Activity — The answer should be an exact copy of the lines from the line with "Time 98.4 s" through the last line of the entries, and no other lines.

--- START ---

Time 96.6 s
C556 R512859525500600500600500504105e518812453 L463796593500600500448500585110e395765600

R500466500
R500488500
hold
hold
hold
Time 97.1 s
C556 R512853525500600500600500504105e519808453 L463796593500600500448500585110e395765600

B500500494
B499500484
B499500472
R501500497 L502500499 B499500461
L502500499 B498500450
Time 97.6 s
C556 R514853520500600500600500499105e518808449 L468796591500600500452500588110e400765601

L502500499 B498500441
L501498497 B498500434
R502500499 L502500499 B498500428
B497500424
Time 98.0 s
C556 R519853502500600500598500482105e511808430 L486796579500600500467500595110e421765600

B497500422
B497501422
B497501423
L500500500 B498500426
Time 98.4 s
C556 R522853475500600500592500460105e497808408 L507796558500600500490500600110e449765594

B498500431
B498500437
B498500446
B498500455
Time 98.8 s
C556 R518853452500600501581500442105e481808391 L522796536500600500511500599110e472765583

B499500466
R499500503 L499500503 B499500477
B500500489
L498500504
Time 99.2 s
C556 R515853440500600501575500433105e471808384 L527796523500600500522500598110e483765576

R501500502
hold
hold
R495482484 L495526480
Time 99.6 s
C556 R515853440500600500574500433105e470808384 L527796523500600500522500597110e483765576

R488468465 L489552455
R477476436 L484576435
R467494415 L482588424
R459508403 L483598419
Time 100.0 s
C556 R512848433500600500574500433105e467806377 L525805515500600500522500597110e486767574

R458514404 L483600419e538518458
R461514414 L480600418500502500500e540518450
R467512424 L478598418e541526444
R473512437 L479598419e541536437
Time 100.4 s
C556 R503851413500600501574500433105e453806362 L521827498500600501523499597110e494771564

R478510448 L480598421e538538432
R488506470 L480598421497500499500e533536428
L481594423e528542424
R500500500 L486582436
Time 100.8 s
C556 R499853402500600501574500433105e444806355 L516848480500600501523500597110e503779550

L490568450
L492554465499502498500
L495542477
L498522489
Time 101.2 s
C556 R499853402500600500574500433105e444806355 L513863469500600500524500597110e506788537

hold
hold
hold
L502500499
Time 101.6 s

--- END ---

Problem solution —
Time 98.4 s
C556 R522853475500600500592500460105e497808408 L507796558500600500490500600110e449765594

B498500431
B498500437
B498500446
B498500455
Time 98.8 s
C556 R518853452500600501581500442105e481808391 L522796536500600500511500599110e472765583

B499500466
R499500503 L499500503 B499500477
B500500489
L498500504
Time 99.2 s
C556 R515853440500600501575500433105e471808384 L527796523500600500522500598110e483765576

R501500502
hold
hold
R495482484 L495526480
Time 99.6 s
C556 R515853440500600500574500433105e470808384 L527796523500600500522500597110e483765576

R488468465 L489552455
R477476436 L484576435
R467494415 L482588424
R459508403 L483598419
Time 100.0 s
C556 R512848433500600500574500433105e467806377 L525805515500600500522500597110e486767574

R458514404 L483600419e538518458
R461514414 L480600418500502500500e540518450
R467512424 L478598418e541526444
R473512437 L479598419e541536437
Time 100.4 s
C556 R503851413500600501574500433105e453806362 L521827498500600501523499597110e494771564

R478510448 L480598421e538538432
R488506470 L480598421497500499500e533536428
L481594423e528542424
R500500500 L486582436
Time 100.8 s
C556 R499853402500600501574500433105e444806355 L516848480500600501523500597110e503779550

L490568450
L492554465499502498500
L495542477
L498522489
Time 101.2 s
C556 R499853402500600500574500433105e444806355 L513863469500600500524500597110e506788537

hold
hold
hold
L502500499
Time 101.6 s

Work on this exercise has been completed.